Search code examples
pythonregexlookbehind

Python regex lookbehind swap groups


I was practicing re module and encountered an interesting problem.

I can easily substitute two words:

re.sub("30 apples", r"apples 30", 'Look 30 apples.') # 'Look apples 30.'

But I want to swap the two words only if 30 comes before apples.

How to do this?

I tried look behind method:
re.sub('(?<=\d\d) apples', r'\2 \1', 'Look 30 apples.')

But it does not take groups \1 and \2.


Solution

  • When you use a (?<=\d\d) apples pattern the match starts right after 2 digits and is a space plus apples. If you try to swap the two values, you need to consume both, and the lookbehind, as you see, does not consume text.

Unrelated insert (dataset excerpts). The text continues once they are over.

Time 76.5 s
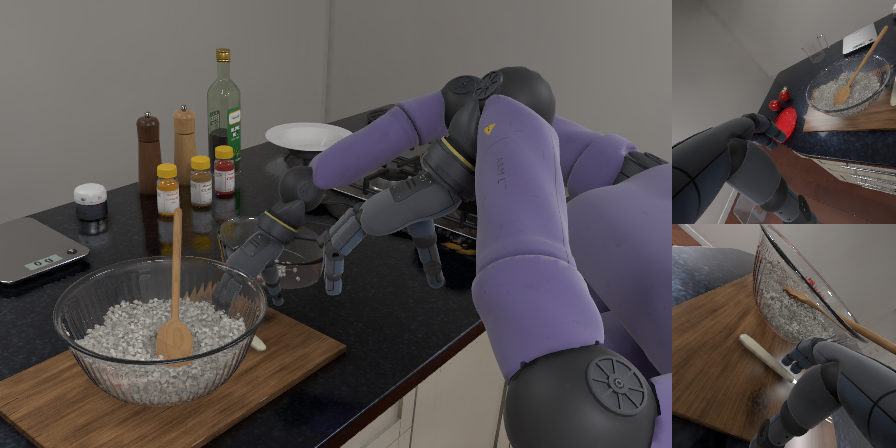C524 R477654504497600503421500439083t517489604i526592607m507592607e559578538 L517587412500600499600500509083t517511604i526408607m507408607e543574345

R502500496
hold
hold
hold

    Thus, you need to use capturing groups here in the pattern and replace with the corresponding backreferences:

    result = re.sub(r"(\d+)(\s+)(apples)", r"\3\2\1", 'Look 30 apples.')
    

    See the regex demo. Regulex graph:

    enter image description here

    Details

    • (\d+) - Capturing group 1 (\1 in the replacement pattern): one or more digits
    • (\s+) - Capturing group 2 (\2 in the replacement pattern): one or more whitespaces
    • (apples) - Capturing group 3 (\3 in the replacement pattern): apples.

    Python demo:

    import re
    result = re.sub(r"(\d+)(\s+)(apples)", r"\3\2\1", "Look 30 apples.")
    print(result)